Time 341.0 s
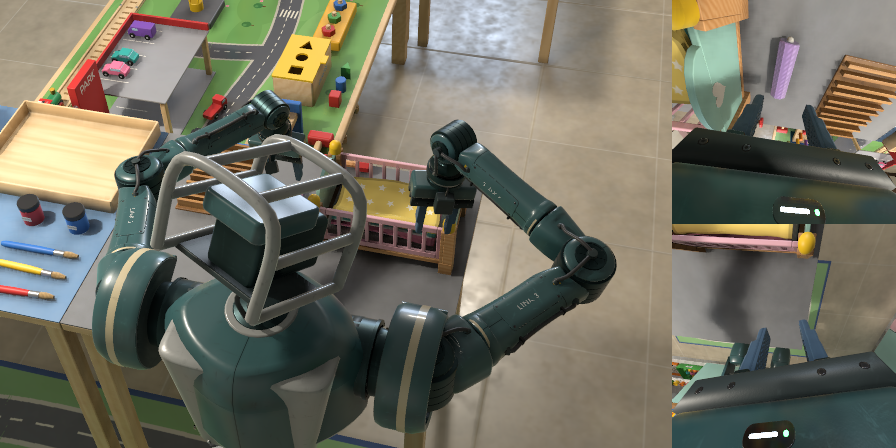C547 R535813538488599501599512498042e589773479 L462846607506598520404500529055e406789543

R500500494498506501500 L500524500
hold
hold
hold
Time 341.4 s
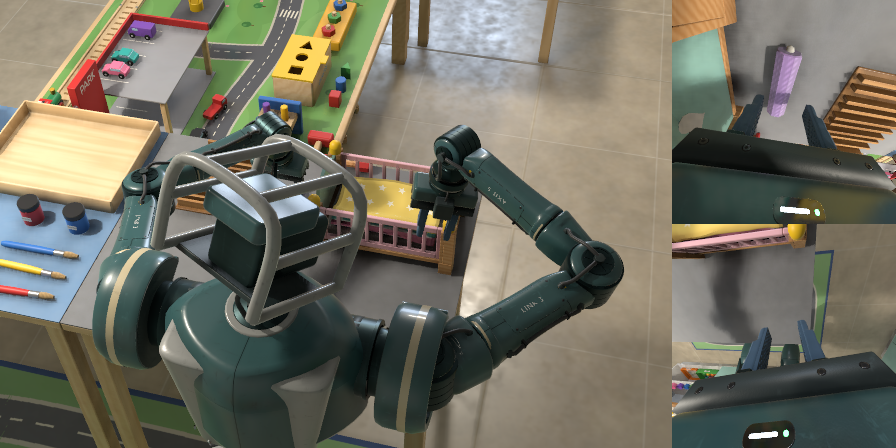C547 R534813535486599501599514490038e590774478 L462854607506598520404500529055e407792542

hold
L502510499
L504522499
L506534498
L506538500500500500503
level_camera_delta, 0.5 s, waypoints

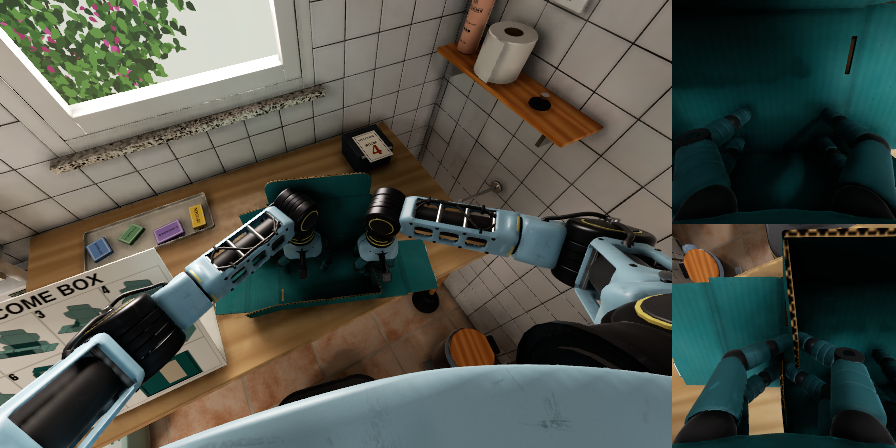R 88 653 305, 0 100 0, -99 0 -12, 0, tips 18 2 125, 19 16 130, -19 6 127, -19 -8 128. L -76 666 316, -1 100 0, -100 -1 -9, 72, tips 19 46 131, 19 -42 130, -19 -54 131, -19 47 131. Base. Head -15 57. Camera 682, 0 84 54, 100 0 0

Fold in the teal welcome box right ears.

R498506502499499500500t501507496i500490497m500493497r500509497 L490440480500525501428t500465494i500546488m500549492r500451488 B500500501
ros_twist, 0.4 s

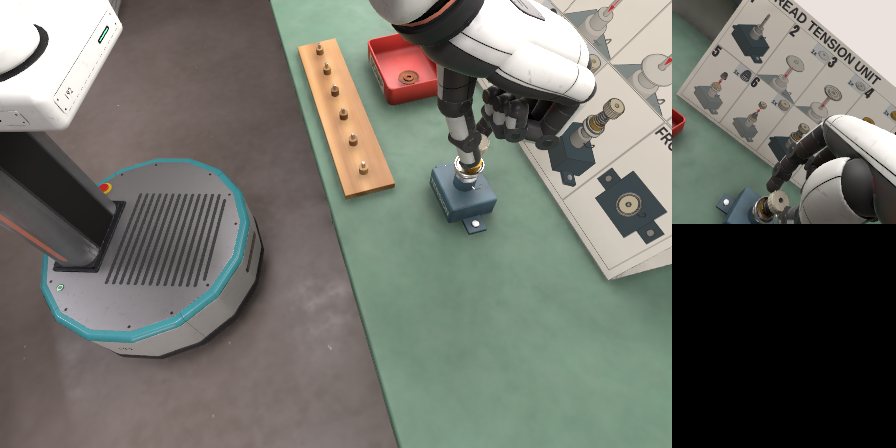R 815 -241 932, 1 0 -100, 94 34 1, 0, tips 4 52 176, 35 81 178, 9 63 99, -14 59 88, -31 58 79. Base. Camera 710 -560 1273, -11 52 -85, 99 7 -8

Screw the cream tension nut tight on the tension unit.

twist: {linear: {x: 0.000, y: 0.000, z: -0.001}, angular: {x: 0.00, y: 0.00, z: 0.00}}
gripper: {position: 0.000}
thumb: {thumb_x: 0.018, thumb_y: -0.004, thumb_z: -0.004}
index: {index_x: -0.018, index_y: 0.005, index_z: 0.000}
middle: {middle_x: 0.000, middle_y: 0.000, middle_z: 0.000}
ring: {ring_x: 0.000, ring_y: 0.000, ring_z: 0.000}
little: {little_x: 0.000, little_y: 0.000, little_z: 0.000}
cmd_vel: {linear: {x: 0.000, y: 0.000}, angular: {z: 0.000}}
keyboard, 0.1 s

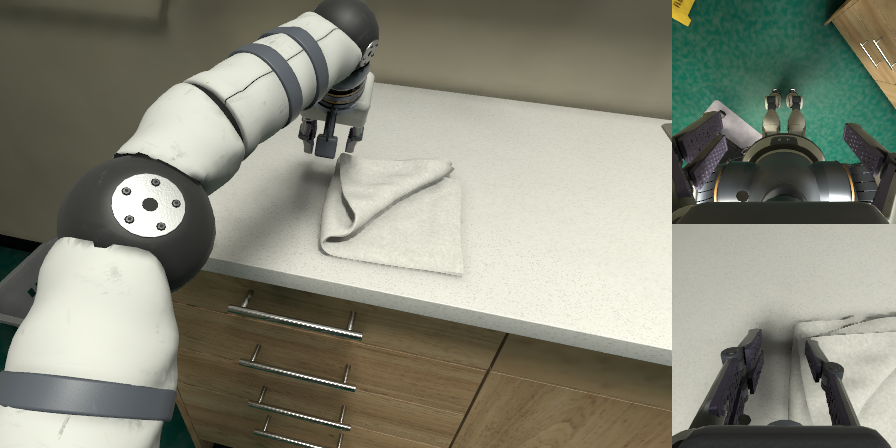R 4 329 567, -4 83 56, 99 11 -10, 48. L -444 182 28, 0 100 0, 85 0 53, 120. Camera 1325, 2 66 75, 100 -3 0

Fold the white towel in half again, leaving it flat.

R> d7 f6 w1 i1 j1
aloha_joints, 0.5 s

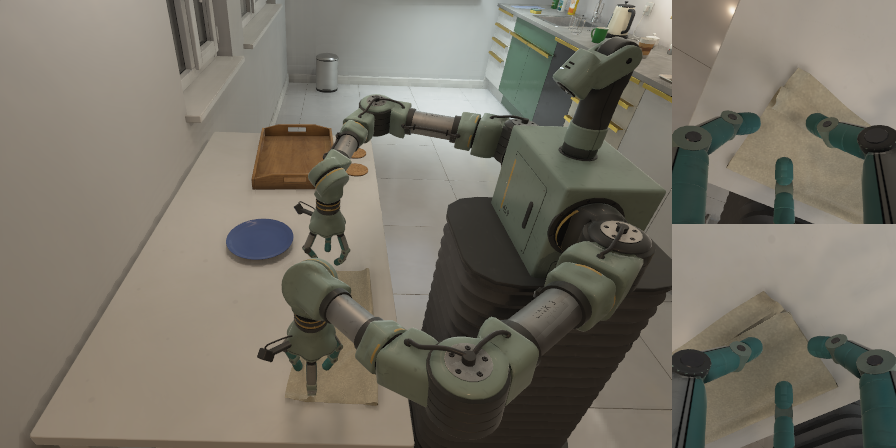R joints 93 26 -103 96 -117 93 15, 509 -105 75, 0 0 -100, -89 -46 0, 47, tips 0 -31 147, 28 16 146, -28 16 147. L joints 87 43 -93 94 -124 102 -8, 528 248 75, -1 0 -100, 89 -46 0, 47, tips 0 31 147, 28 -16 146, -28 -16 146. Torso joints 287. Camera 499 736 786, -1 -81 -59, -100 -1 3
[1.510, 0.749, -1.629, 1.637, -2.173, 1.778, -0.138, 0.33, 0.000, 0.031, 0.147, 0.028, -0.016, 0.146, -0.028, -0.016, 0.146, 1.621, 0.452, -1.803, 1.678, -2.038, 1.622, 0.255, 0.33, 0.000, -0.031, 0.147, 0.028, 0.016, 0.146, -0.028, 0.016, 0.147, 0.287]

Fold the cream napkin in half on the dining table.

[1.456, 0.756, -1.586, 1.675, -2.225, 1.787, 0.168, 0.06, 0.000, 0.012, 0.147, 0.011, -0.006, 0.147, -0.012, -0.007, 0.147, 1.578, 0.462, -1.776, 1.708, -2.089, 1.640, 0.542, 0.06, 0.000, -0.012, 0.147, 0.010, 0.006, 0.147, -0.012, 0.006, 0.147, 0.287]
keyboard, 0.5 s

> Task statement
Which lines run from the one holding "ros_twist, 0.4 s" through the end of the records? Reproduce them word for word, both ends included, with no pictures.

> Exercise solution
ros_twist, 0.4 s

R 815 -241 932, 1 0 -100, 94 34 1, 0, tips 4 52 176, 35 81 178, 9 63 99, -14 59 88, -31 58 79. Base. Camera 710 -560 1273, -11 52 -85, 99 7 -8

Screw the cream tension nut tight on the tension unit.

twist: {linear: {x: 0.000, y: 0.000, z: -0.001}, angular: {x: 0.00, y: 0.00, z: 0.00}}
gripper: {position: 0.000}
thumb: {thumb_x: 0.018, thumb_y: -0.004, thumb_z: -0.004}
index: {index_x: -0.018, index_y: 0.005, index_z: 0.000}
middle: {middle_x: 0.000, middle_y: 0.000, middle_z: 0.000}
ring: {ring_x: 0.000, ring_y: 0.000, ring_z: 0.000}
little: {little_x: 0.000, little_y: 0.000, little_z: 0.000}
cmd_vel: {linear: {x: 0.000, y: 0.000}, angular: {z: 0.000}}
keyboard, 0.1 s

R 4 329 567, -4 83 56, 99 11 -10, 48. L -444 182 28, 0 100 0, 85 0 53, 120. Camera 1325, 2 66 75, 100 -3 0

Fold the white towel in half again, leaving it flat.

R> d7 f6 w1 i1 j1
aloha_joints, 0.5 s

R joints 93 26 -103 96 -117 93 15, 509 -105 75, 0 0 -100, -89 -46 0, 47, tips 0 -31 147, 28 16 146, -28 16 147. L joints 87 43 -93 94 -124 102 -8, 528 248 75, -1 0 -100, 89 -46 0, 47, tips 0 31 147, 28 -16 146, -28 -16 146. Torso joints 287. Camera 499 736 786, -1 -81 -59, -100 -1 3
[1.510, 0.749, -1.629, 1.637, -2.173, 1.778, -0.138, 0.33, 0.000, 0.031, 0.147, 0.028, -0.016, 0.146, -0.028, -0.016, 0.146, 1.621, 0.452, -1.803, 1.678, -2.038, 1.622, 0.255, 0.33, 0.000, -0.031, 0.147, 0.028, 0.016, 0.146, -0.028, 0.016, 0.147, 0.287]

Fold the cream napkin in half on the dining table.

[1.456, 0.756, -1.586, 1.675, -2.225, 1.787, 0.168, 0.06, 0.000, 0.012, 0.147, 0.011, -0.006, 0.147, -0.012, -0.007, 0.147, 1.578, 0.462, -1.776, 1.708, -2.089, 1.640, 0.542, 0.06, 0.000, -0.012, 0.147, 0.010, 0.006, 0.147, -0.012, 0.006, 0.147, 0.287]
keyboard, 0.5 s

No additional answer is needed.